AIME 2025 I · 第 6 题

AIME 2025 I — Problem 6

专题: Contest Math
难度: L4
来源: AIME

题目详情

Problem

An isosceles trapezoid has an inscribed circle tangent to each of its four sides. The radius of the circle is $3$ , and the area of the trapezoid is $72$ . Let the parallel sides of the trapezoid have lengths $r$ and $s$ , with $r \neq s$ . Find $r^2+s^2$

Diagram

$AIME diagram$

Video solution by grogg007

https://youtu.be/PNBxBvvjbcU?t=1095

解析

Solution 1

To begin with, because of tangents from the circle to the bases, the height is $2\cdot3=6.$ The formula for the area of a trapezoid is $\frac{h(b_1+b_2)}{2}.$ Plugging in our known values we have

$\frac{6(r+s)}{2}=72.$ $r+s=24.$ Next, we use Pitot's Theorem which states for tangential quadrilaterals $AB+CD=AD+BC.$ Since we are given $ABCD$ is an isosceles trapezoid we have $AD=BC=x.$ Using Pitot's we find,

$AB+CD=r+s=2x=24.$ $x=12.$ Finally we can use the Pythagorean Theorem by dropping an altitude from D,

$\left(\frac{r - s}{2}\right)^2 + 6^2 = 12^2.$ $\left(\frac{r-s}{2}\right)^2=108.$ $(r-s)^2=432.$ Noting that $\frac{(r + s)^2 + (r - s)^2}{2} = r^2 + s^2$ we find,

$\frac{(24^2+432)}{2}=\boxed{504}$ ~mathkiddus

Solution 2 (Trigonometry)

Draw angle bisectors from the bottom left vertex to the center of the circle.

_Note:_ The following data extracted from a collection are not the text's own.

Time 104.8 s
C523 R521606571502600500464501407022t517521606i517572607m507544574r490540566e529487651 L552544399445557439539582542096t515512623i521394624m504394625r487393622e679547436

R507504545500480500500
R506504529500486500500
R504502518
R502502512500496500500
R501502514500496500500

Call the angle formed $\theta$ . Drawing a line from the center of the circle to the midway point of the bottom base of the trapezoid makes a right angle, and the other angle has to be $90^{\circ} - \theta$ . Then draw a line segment from the center of the circle to the top left vertex, then you have a right triangle. The smaller angle of this triangle is $180^{\circ} - (180^{\circ} - \theta) = \theta$ . This means $\frac{r}{2} = \frac{3}{\tan \theta} \implies r = \frac{6}{\tan \theta}$ . This also means $\frac{s}{2} = 3 \tan \theta \implies s = 6 \tan \theta$ . Note that $r^2 + s^2 = (r + s)^2 - 2rs.$ $rs = \frac{6}{\tan \theta} \cdot 6 \tan \theta = 36 \implies 2rs = 72$ . The area of the trapezoid is $72 = 6 \cdot \frac{r + s}{2} \implies r + s = 24$ . $(r + s)^2 - 2rs = 576 - 72 = \boxed{504}$ .

$AIME diagram$

-alwaysgonnagiveyouup

Solution 3 (Fastest formula)

Denote the radius of the inscribed circle as $R$ , and the parallel sides as $r$ and $s$ . By formula, we get $R = 3 = \frac{1}{2} \cdot \sqrt{rs}$ , where $rs = 36$ . Also, by formula, $A = 72 = \frac{1}{2} \cdot \sqrt{rs} \cdot (r + s)$ , where $r + s = 24$ . Therefore,

\begin{aligned} &r^2 + s^2 = (r + s)^2 - 2rs \\ &= 24^2 - 2 \cdot 36 \\ &= \boxed{504} \end{aligned}

Solution 4(Double-angle Formula)

Let $\angle OAB = \alpha$ , $\tan(\alpha)=\frac{6}{s}$ . By the double - angle formula for tangent $\tan(2\alpha)=\frac{2\tan\alpha}{1-\tan^{2}\alpha}=\frac{2\times\frac{6}{s}}{1 - (\frac{6}{s})^{2}}=\frac{\frac{12}{s}}{\frac{s^{2}-36}{s^{2}}}=\frac{12s}{s^{2}-36}$ .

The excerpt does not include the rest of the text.